I have a sonne seven years old;

Hee is to me full deere;
I will tye him to a stake—
All shall see him that bee here—
And lay an apple upon his head,
And goe six [score] paces him froe,
And I myself with a broad arrowe

Shall cleave the apple in towe.[12][13]

Related stories[edit]

Hemingr Áslákson[edit]

In Hemings þáttr Áslákssonar in the Orkneyinga saga (about 1200), Harald Hardrada challenges the archer Hemingr to shoot a hazelnut off his younger brother Björn's head, which he does.[11][14] There are two versions of this þáttr, one set in the Faroes, and in one Hemingr uses a spear to achieve the feat, rather than an arrow.[15] Hemingr later takes revenge by shooting the king dead at the Battle of Stamford Bridge.[16] There are also Norwegian and Faroese ballads on Hemingen unge.[9]

Eindriði Pansa[edit]

One related story turns the motif on its head: after matching him in swimming and in other shooting contests, King Olaf of Norway converted Eindriði Pansa (the Splay-Footed) from heathenryby shooting at either a chess piece or a writing tablet on Eindriði's son's head. The king's shot narrowly missed but the boy was unharmed; Eindriði gave in to his mother's and sister's pleas and did not try the feat himself.[17][18][19]

Scholarly study[edit]

The motif was studied and written about as early as 1760 by Gottlieb Emmanuel von Haller and the pastor Simeon Uriel Freudenberger in a pamphlet in French and German with the title Der Wilhelm Tell, ein dänisches Mährgen (William Tell, a Danish Fable).[20] During the 19th century, several scholars wrote about the internationalism of the motif. In 1834 Thomas Keightley noted the similarities between Palnatoki's and Tell's stories.[21] There is a summary of the various versions in Jacob Grimm's Teutonic Mythology,[22] and another in John Fiske's Myths and Myth-Makers.[23] The most detailed precedes Child's edition of the ballad of "Adam Bell, Clim of the Clough, and William of Cloudesly."[24]

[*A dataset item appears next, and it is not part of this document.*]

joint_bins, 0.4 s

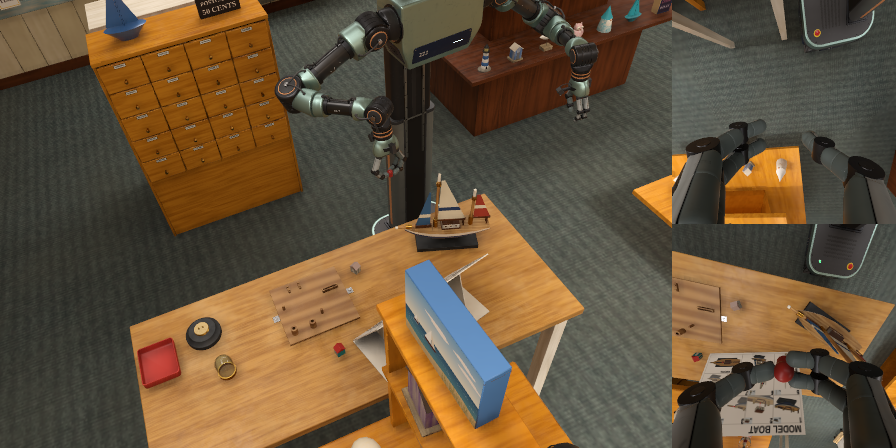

In an 1877 book on the historicity of the William Tell legend, Ernst Ludwig Rochholz connects the similarity of the Tell legend to the stories of Egil and Palnatoki with legends of a migration from Sweden to Switzerland during the Middle Ages.[25] He also adduces parallels in folktales among the Finns and the Lapps (Sami), and also from Norse mythology compares Ullr, called the "bow-god", Heimdall, and also Óðinn, who according to the Gesta Danorum Book 1, chapter 8.16, is said to have assisted Haddingus by shooting ten arrows from a crossbow in one shot, killing as many foes.[26][27] Further comparing Indo-European and Oriental traditions, Rochholz concludes that the legend of the master marksman shooting an apple (or similar small target) was known outside the Germanic sphere and the adjacent regions (Finland and the Baltic) in India, Arabia, Persia and the Balkans (Serbia).[28]